We have said it so many times that, by now, we are almost (just, almost!) tired of repeating ourselves. But that doesn't make it less true: Native advertising is THE thing right now. But why is that so? And how do you become successful in your work with native advertising? Instead of us babbling away with our own answers, we want to take it to the next level, and let some of the absolute experts in native advertising give us the answers.

We have asked nine great native advertising experts about the popularity of the discipline, and will publish their answers here on the blog, one by one. And at the very end – to try and balance out the 'hallelujah' feel of native advertising on this blog – we will also let one disbeliever of native advertising speak his/her mind. So stay tuned, and follow our miniseries here. Let us introduce the ninth expert. Please welcome ...:

LizMcDonnell

Liz McDonnell

Liz is the Director of Marketing at the New York Times and one of the spearheads behind the success of the native ad unit, T Brand Studio. The T Brand Studio is a result of the massive interest from advertisers looking to market their brands through the NYT platform. And the studio is enjoying great success, latest with the announcement of the opening a new UK office.

Why is native advertising so popular?

"First of all, native advertising and content marketing aren't one in the same. Content marketing is a marketing tactic, and native advertising is a format. Most of what we talk about is both – content marketing for a brand executed by a publisher in the style of said publisher.

So, the content marketing form of native advertising is popular with publishers chiefly because it’s a new revenue stream that helps them make up for ever-declining digital display CPMs. The reason why it’s popular with brands, media buyers and readers is a bit more complex.

Put simply, technology has fundamentally reshaped the media landscape, and along with it fundamentally changed the advertising ecosystem and the very concept of human attention. Gone are the days of a unified, captive audience or overtly interruptive advertising – people always have something else they can pay attention to at the tip of their fingertips. So now marketers (and publishers!) have to figure out how to earn an audience’s attention. We have to learn how to be additive to a reader's experience in a way that both keeps their attention and communicates a brand's message."

How do you succeed with native advertising?
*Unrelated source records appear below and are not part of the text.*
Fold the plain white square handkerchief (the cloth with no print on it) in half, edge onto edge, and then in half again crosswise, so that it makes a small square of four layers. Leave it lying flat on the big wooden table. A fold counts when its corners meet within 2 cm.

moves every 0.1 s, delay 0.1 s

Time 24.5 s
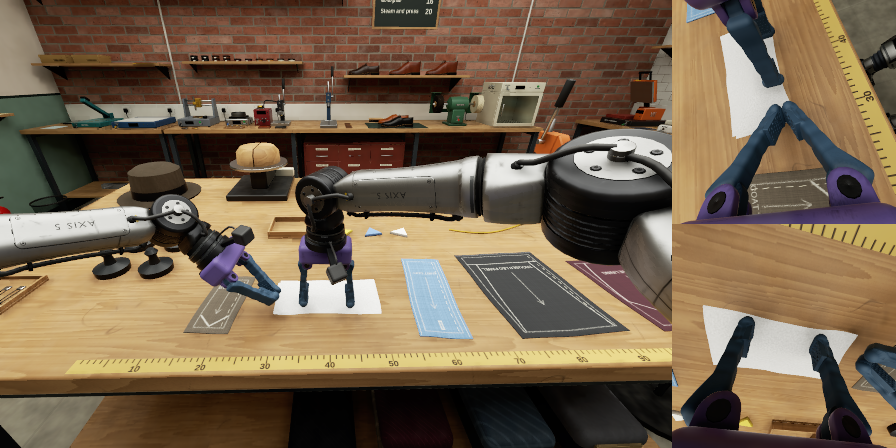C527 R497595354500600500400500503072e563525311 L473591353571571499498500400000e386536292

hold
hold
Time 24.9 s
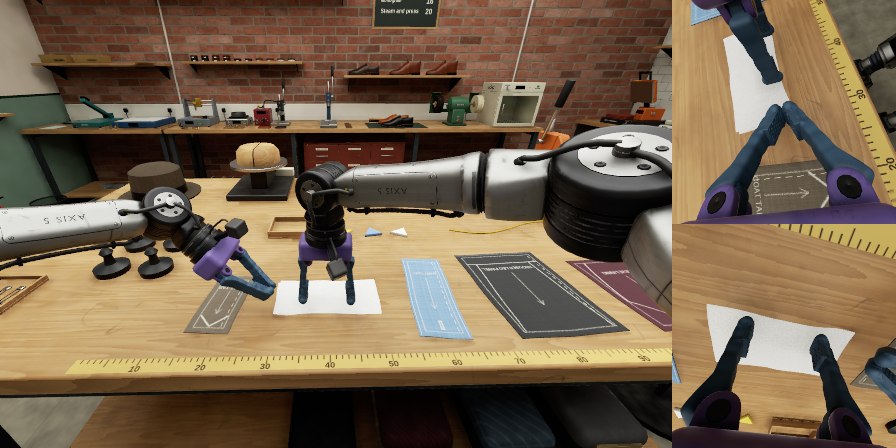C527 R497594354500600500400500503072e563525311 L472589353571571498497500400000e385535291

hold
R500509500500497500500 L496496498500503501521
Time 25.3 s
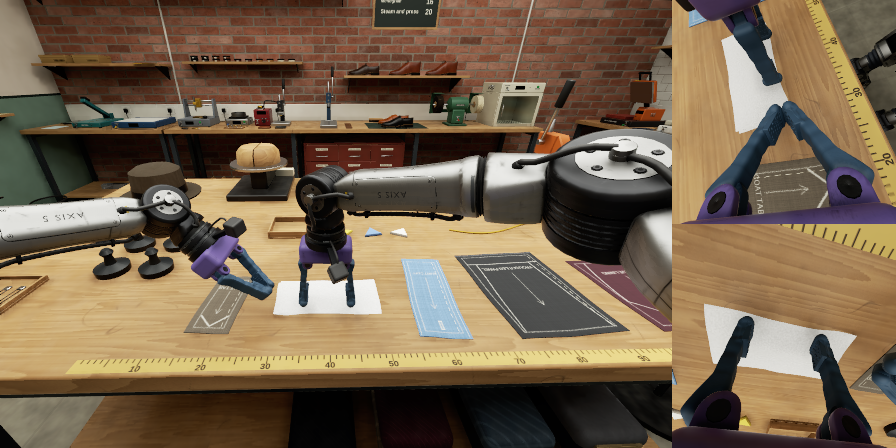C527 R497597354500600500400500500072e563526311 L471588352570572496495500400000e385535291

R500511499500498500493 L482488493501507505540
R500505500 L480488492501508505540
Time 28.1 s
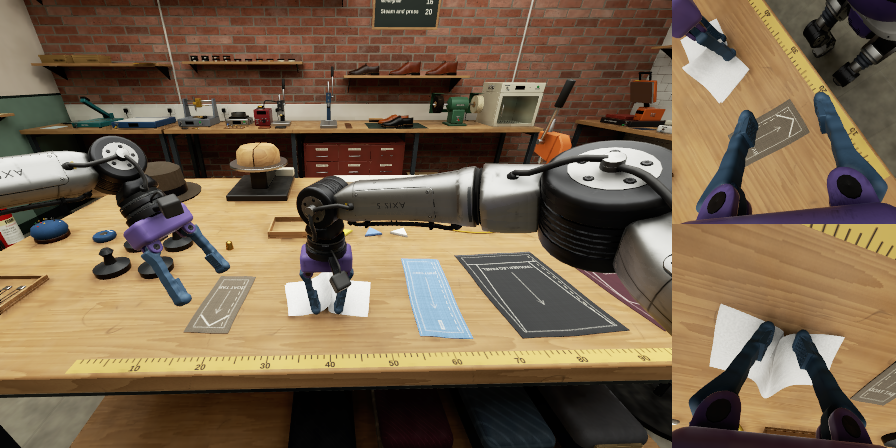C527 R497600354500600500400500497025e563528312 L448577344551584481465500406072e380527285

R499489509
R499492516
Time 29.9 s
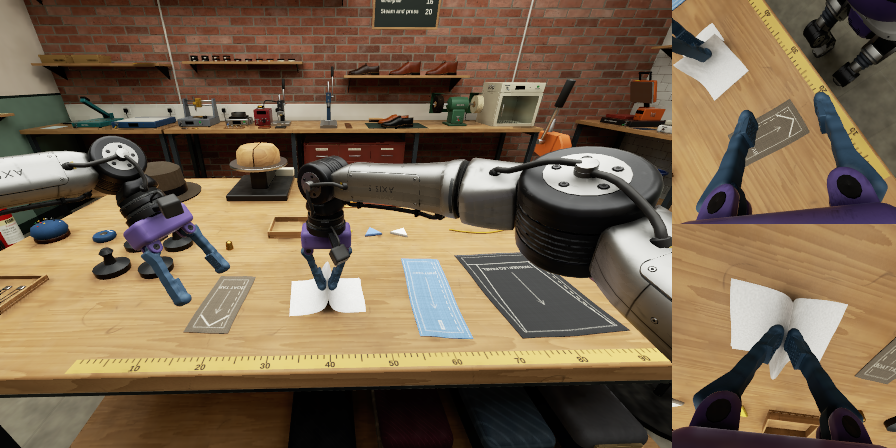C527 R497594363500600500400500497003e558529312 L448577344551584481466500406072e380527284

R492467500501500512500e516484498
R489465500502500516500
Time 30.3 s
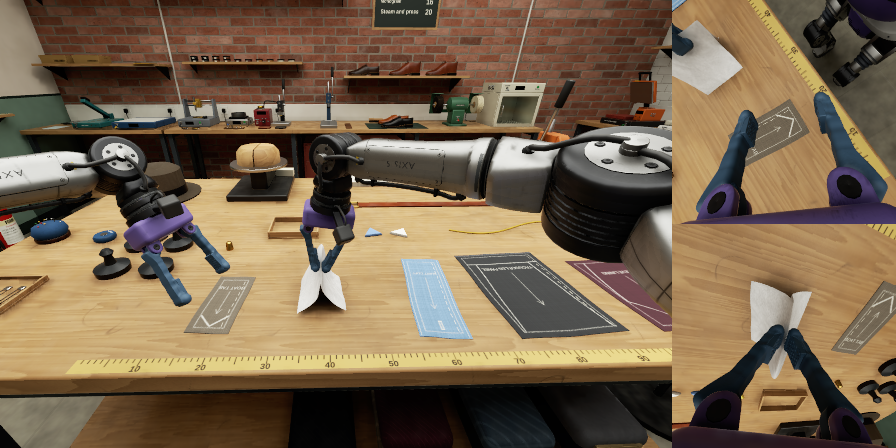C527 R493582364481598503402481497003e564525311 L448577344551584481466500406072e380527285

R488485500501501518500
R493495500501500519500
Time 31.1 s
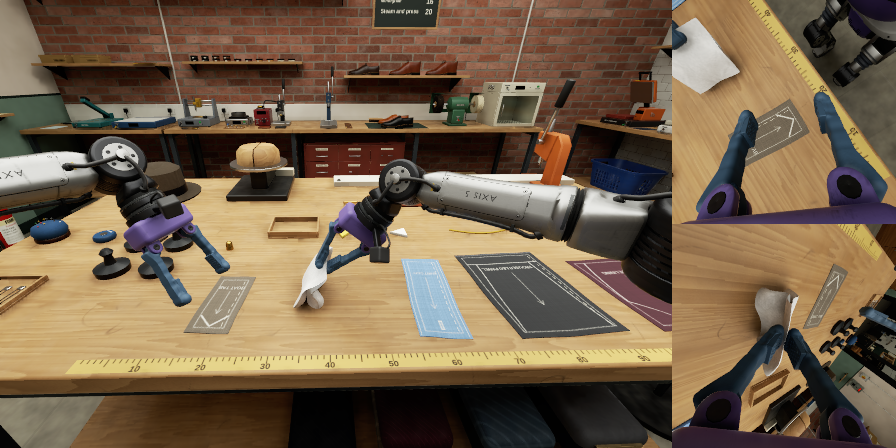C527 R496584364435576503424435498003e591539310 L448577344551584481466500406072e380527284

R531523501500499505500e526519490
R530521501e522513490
"Good native content is in the voice of the publisher, not the brand. It should be in tune with the publisher's formats and editorial voice. Above all, it must always respect readers' existing expectations within the editorial ecosystem. What's native to Buzzfeed isn't native to the Washington Post.
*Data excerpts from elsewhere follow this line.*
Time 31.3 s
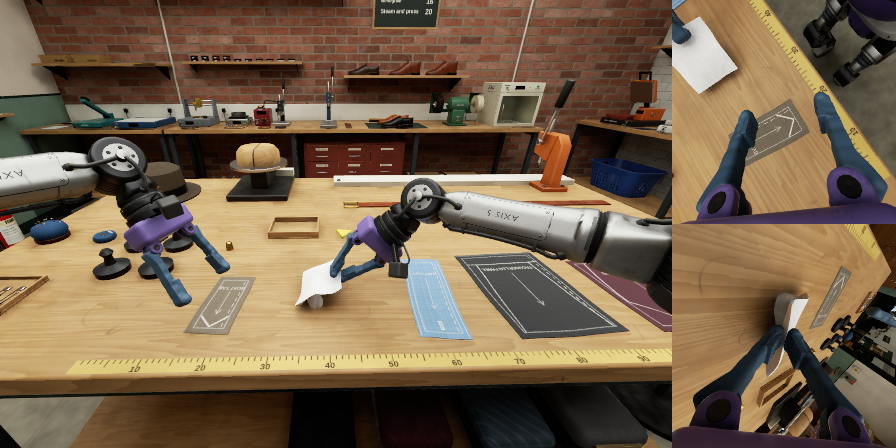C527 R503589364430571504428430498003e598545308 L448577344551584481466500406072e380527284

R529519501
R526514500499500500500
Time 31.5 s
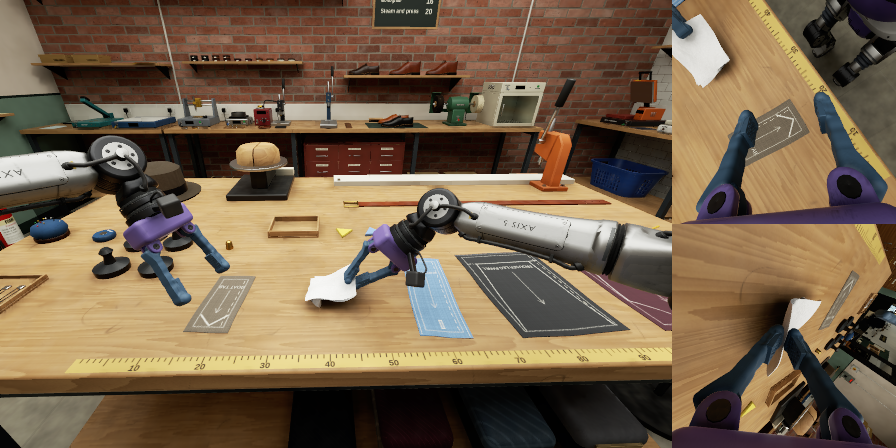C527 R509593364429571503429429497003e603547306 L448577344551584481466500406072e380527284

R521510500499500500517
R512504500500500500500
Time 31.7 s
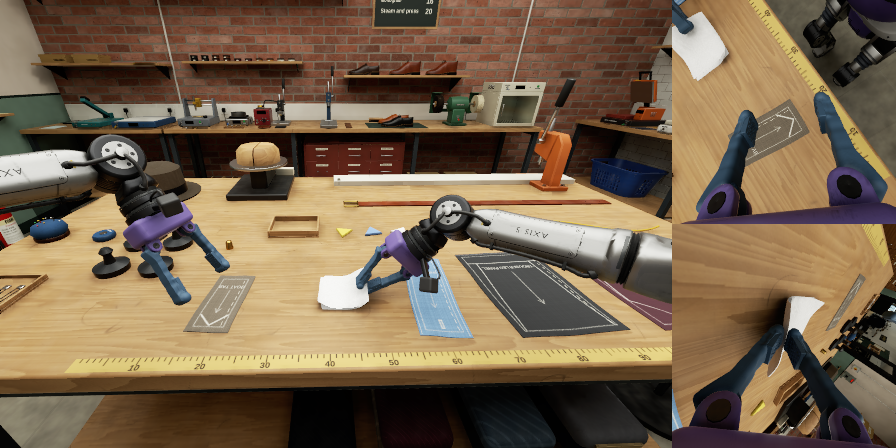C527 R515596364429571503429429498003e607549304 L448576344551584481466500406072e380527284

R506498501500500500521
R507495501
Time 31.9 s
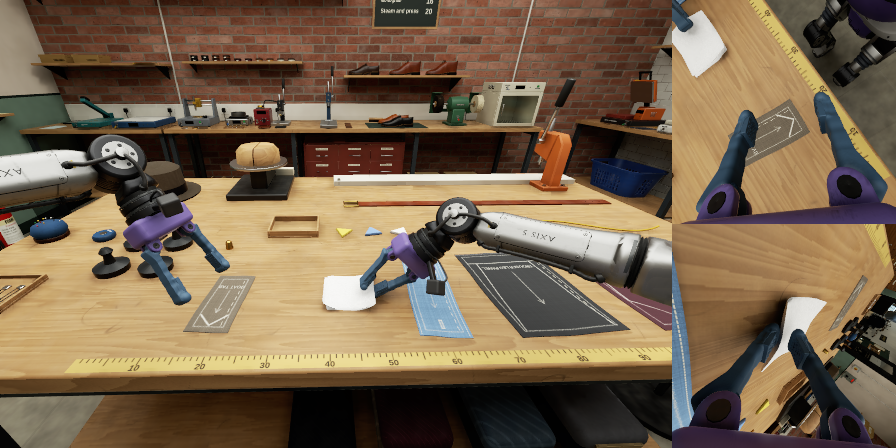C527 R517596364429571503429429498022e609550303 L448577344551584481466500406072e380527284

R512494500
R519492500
Good native advertising shouldn't feel like a hard sell – in fact, it's rarely even product focused (This isn't new – the majority of legendary TV spots and print ads focused on a brand's identity, not the features of the product, e.g., ABSOLUT in the 90's). In fact, good native advertising understands that it is a vehicle best employed to illustrate a brand or campaign-level message, not communicate a product's features. Similar to the way a brand’s strategy is translated into a creative message by an agency, it effectively translates a brand's creative idea into an editorial idea.

Good native advertising is reader-first, but still clearly provides value to the brand throughout. The best examples I’ve seen manage to find the perfect intersection of what the reader wants to read and what the brand wants to say."
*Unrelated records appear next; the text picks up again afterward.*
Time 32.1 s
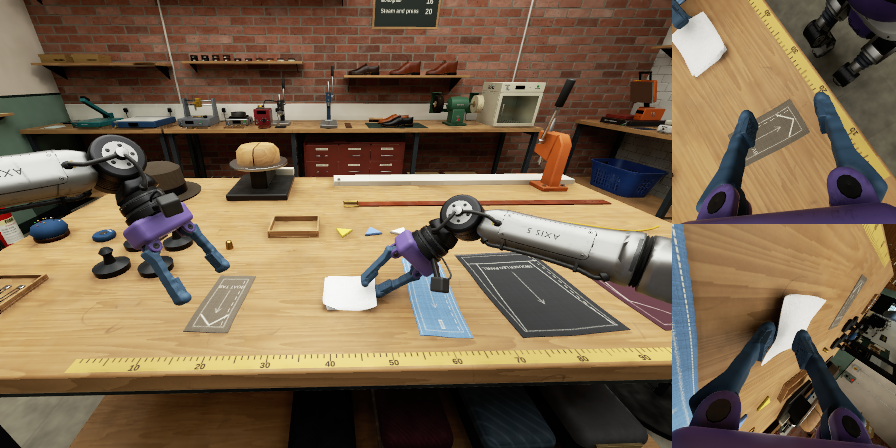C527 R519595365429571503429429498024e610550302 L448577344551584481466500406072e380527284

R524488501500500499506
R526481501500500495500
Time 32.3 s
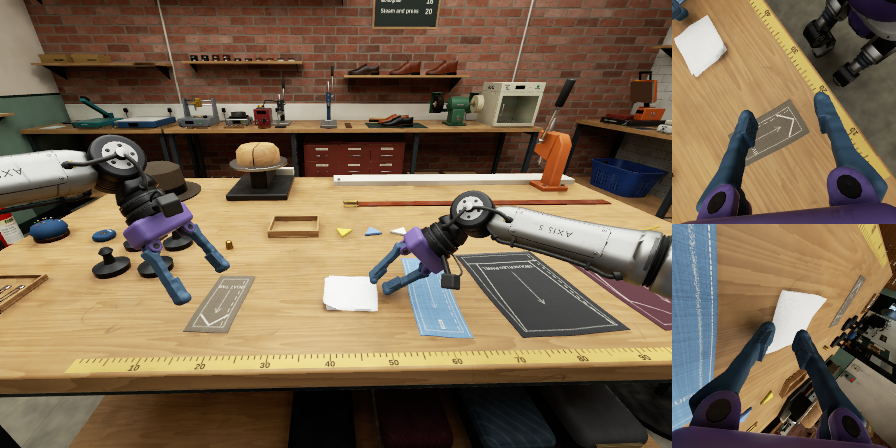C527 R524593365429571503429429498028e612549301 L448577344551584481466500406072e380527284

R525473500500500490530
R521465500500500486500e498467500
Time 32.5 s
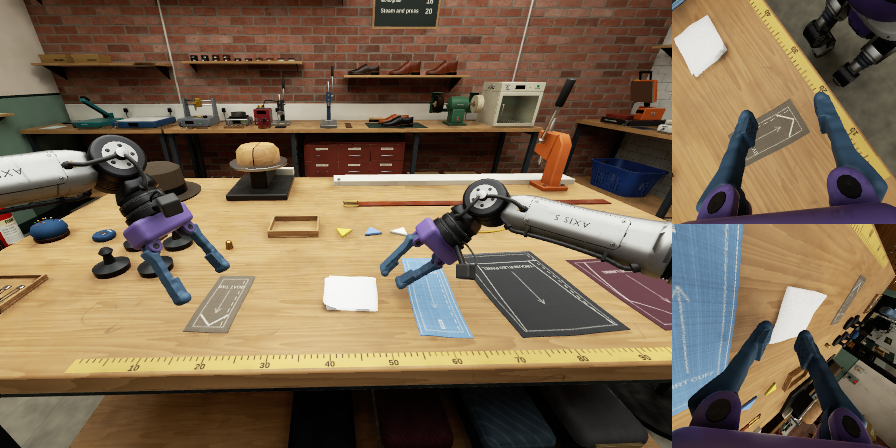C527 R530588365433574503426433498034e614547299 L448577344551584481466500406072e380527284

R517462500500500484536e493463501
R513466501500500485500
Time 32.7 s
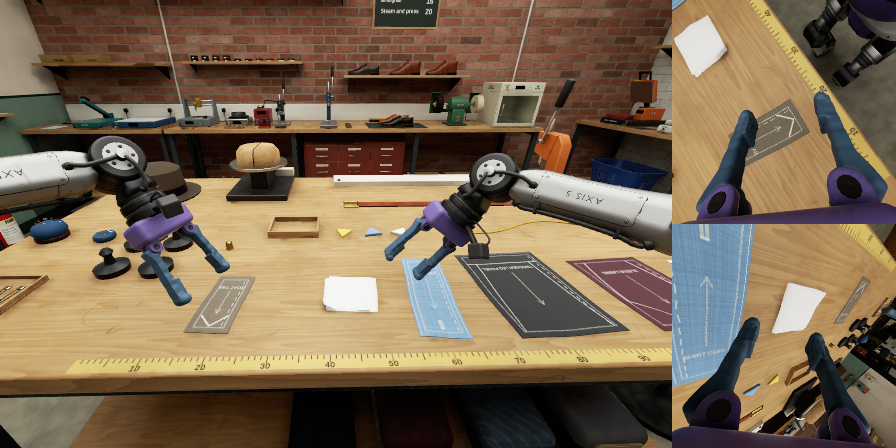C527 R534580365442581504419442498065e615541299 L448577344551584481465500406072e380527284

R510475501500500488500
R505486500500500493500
In her position as Head of Content & Creative, Stine is responsible for every piece of quality content the bureau creates. Starting out as a journalist, Stine worked for years at various interior magazines, as well as editing the home and design sections of some of Denmark’s most-read daily papers. Because of her strong will to develop and nurture projects from scratch, she has been on board Aller Media’s office of innovation. Here, she helped develop a lifestyle magazine for the Japanese market. In recent years, Stine helped initiate the Native Advertising Institute’s blog. Today, in her position at the fast-growing content marketing bureau Benjamin_Creative, she produces content and native ads for a large and diverse group of clients — from big shopping malls to even bigger design brands.